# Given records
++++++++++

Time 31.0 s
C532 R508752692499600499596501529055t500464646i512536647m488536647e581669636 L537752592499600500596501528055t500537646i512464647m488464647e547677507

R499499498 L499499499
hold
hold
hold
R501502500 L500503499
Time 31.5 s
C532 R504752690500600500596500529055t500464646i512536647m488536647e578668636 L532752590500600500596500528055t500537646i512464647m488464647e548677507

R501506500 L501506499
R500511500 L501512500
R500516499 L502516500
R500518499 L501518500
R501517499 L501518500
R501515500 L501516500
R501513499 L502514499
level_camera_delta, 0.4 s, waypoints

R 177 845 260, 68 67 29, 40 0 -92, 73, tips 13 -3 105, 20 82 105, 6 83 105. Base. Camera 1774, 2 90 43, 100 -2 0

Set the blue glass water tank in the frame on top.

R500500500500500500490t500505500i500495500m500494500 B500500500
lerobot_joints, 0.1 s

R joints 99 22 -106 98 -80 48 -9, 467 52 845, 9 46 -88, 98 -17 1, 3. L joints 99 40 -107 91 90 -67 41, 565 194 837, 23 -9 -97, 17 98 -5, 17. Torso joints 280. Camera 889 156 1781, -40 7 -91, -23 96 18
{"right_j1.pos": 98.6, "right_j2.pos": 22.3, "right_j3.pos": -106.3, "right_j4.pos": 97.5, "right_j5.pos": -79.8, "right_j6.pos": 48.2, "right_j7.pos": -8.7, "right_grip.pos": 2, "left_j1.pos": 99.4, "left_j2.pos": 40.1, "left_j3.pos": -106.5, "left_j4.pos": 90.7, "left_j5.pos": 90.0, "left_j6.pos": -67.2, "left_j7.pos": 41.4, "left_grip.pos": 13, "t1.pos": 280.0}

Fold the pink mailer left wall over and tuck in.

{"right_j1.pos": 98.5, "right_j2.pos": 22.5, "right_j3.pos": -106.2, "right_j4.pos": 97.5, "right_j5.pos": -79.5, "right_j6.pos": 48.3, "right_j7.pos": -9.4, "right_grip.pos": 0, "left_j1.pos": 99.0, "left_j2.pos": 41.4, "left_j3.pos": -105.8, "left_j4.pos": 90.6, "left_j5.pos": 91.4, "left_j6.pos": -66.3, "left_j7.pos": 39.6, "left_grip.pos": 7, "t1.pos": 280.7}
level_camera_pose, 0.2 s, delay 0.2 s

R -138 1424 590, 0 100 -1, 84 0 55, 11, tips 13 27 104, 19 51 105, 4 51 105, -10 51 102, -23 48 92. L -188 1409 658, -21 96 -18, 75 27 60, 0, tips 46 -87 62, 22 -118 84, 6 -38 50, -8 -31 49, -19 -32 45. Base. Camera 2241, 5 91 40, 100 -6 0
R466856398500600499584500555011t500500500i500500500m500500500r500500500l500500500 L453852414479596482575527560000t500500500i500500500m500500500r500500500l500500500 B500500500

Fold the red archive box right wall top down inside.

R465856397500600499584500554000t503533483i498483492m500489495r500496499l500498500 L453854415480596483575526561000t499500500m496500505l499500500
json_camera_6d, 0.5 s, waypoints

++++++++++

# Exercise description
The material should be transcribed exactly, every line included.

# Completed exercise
Time 31.0 s
C532 R508752692499600499596501529055t500464646i512536647m488536647e581669636 L537752592499600500596501528055t500537646i512464647m488464647e547677507

R499499498 L499499499
hold
hold
hold
R501502500 L500503499
Time 31.5 s
C532 R504752690500600500596500529055t500464646i512536647m488536647e578668636 L532752590500600500596500528055t500537646i512464647m488464647e548677507

R501506500 L501506499
R500511500 L501512500
R500516499 L502516500
R500518499 L501518500
R501517499 L501518500
R501515500 L501516500
R501513499 L502514499
level_camera_delta, 0.4 s, waypoints

R 177 845 260, 68 67 29, 40 0 -92, 73, tips 13 -3 105, 20 82 105, 6 83 105. Base. Camera 1774, 2 90 43, 100 -2 0

Set the blue glass water tank in the frame on top.

R500500500500500500490t500505500i500495500m500494500 B500500500
lerobot_joints, 0.1 s

R joints 99 22 -106 98 -80 48 -9, 467 52 845, 9 46 -88, 98 -17 1, 3. L joints 99 40 -107 91 90 -67 41, 565 194 837, 23 -9 -97, 17 98 -5, 17. Torso joints 280. Camera 889 156 1781, -40 7 -91, -23 96 18
{"right_j1.pos": 98.6, "right_j2.pos": 22.3, "right_j3.pos": -106.3, "right_j4.pos": 97.5, "right_j5.pos": -79.8, "right_j6.pos": 48.2, "right_j7.pos": -8.7, "right_grip.pos": 2, "left_j1.pos": 99.4, "left_j2.pos": 40.1, "left_j3.pos": -106.5, "left_j4.pos": 90.7, "left_j5.pos": 90.0, "left_j6.pos": -67.2, "left_j7.pos": 41.4, "left_grip.pos": 13, "t1.pos": 280.0}

Fold the pink mailer left wall over and tuck in.

{"right_j1.pos": 98.5, "right_j2.pos": 22.5, "right_j3.pos": -106.2, "right_j4.pos": 97.5, "right_j5.pos": -79.5, "right_j6.pos": 48.3, "right_j7.pos": -9.4, "right_grip.pos": 0, "left_j1.pos": 99.0, "left_j2.pos": 41.4, "left_j3.pos": -105.8, "left_j4.pos": 90.6, "left_j5.pos": 91.4, "left_j6.pos": -66.3, "left_j7.pos": 39.6, "left_grip.pos": 7, "t1.pos": 280.7}
level_camera_pose, 0.2 s, delay 0.2 s

R -138 1424 590, 0 100 -1, 84 0 55, 11, tips 13 27 104, 19 51 105, 4 51 105, -10 51 102, -23 48 92. L -188 1409 658, -21 96 -18, 75 27 60, 0, tips 46 -87 62, 22 -118 84, 6 -38 50, -8 -31 49, -19 -32 45. Base. Camera 2241, 5 91 40, 100 -6 0
R466856398500600499584500555011t500500500i500500500m500500500r500500500l500500500 L453852414479596482575527560000t500500500i500500500m500500500r500500500l500500500 B500500500

Fold the red archive box right wall top down inside.

R465856397500600499584500554000t503533483i498483492m500489495r500496499l500498500 L453854415480596483575526561000t499500500m496500505l499500500
json_camera_6d, 0.5 s, waypoints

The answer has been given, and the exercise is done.